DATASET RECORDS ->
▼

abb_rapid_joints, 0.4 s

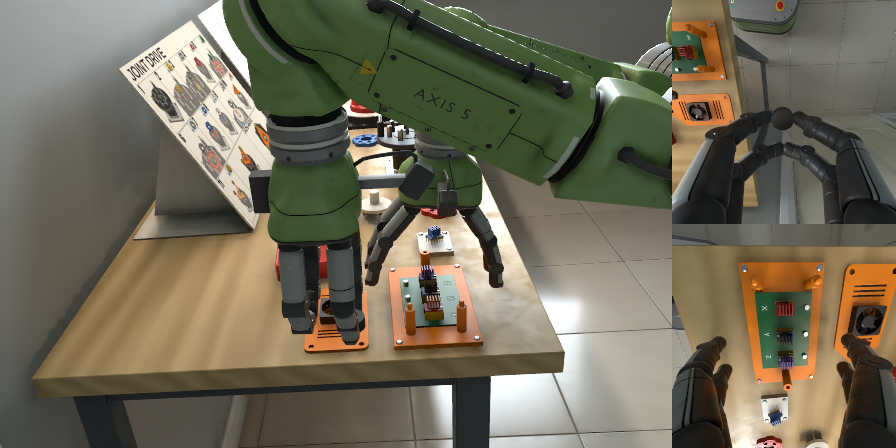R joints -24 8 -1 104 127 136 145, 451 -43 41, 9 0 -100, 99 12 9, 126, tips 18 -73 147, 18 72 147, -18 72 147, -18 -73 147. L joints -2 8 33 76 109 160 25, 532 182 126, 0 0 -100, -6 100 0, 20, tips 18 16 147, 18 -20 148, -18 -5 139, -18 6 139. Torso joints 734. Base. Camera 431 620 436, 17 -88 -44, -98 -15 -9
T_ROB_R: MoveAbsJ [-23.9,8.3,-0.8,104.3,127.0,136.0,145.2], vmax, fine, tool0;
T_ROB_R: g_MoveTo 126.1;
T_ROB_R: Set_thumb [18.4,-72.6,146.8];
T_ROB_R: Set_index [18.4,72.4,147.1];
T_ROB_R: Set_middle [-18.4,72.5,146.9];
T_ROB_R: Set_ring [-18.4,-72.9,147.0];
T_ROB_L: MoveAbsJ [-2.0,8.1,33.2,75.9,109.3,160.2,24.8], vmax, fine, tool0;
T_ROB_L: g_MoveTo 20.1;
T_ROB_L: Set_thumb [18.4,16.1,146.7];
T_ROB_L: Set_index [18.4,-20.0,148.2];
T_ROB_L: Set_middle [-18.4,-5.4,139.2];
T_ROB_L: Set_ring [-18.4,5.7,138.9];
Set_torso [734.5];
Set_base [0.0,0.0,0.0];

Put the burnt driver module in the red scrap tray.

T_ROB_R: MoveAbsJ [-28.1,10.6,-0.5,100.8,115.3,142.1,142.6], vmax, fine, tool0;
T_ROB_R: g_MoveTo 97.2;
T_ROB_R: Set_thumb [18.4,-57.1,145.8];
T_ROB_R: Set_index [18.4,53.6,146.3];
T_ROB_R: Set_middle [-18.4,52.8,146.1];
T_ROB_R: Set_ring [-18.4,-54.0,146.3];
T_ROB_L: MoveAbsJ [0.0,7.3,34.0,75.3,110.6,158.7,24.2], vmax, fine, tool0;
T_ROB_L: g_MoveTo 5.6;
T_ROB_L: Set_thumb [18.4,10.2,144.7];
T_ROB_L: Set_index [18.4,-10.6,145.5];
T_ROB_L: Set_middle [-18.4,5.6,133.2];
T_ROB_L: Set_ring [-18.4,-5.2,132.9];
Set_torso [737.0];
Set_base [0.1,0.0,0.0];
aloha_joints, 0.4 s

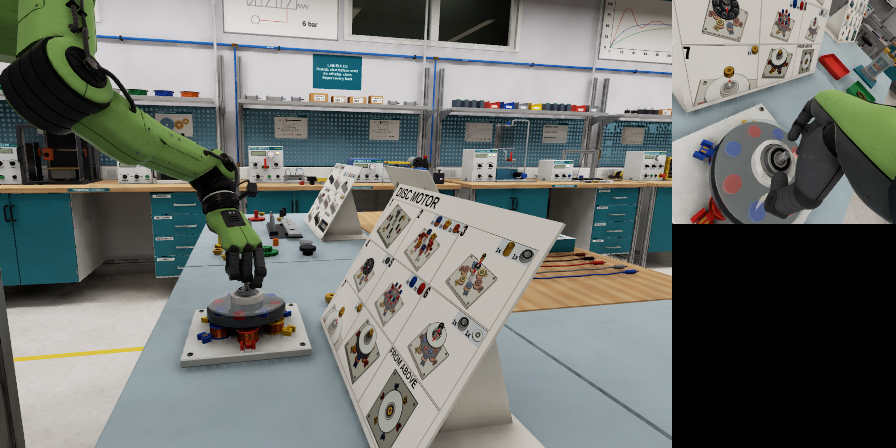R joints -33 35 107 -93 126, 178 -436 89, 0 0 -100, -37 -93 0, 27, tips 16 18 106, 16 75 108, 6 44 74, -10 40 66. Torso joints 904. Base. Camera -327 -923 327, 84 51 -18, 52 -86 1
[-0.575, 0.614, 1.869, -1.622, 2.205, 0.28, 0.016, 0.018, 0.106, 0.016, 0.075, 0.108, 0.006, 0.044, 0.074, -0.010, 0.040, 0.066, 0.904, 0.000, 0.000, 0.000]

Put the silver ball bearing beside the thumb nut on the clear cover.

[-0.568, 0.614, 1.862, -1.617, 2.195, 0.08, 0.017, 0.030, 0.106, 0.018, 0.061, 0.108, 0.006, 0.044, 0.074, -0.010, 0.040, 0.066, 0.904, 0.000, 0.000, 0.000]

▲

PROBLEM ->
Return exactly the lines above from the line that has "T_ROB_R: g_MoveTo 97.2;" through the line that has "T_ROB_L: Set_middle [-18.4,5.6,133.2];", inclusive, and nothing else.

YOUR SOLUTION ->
T_ROB_R: g_MoveTo 97.2;
T_ROB_R: Set_thumb [18.4,-57.1,145.8];
T_ROB_R: Set_index [18.4,53.6,146.3];
T_ROB_R: Set_middle [-18.4,52.8,146.1];
T_ROB_R: Set_ring [-18.4,-54.0,146.3];
T_ROB_L: MoveAbsJ [0.0,7.3,34.0,75.3,110.6,158.7,24.2], vmax, fine, tool0;
T_ROB_L: g_MoveTo 5.6;
T_ROB_L: Set_thumb [18.4,10.2,144.7];
T_ROB_L: Set_index [18.4,-10.6,145.5];
T_ROB_L: Set_middle [-18.4,5.6,133.2];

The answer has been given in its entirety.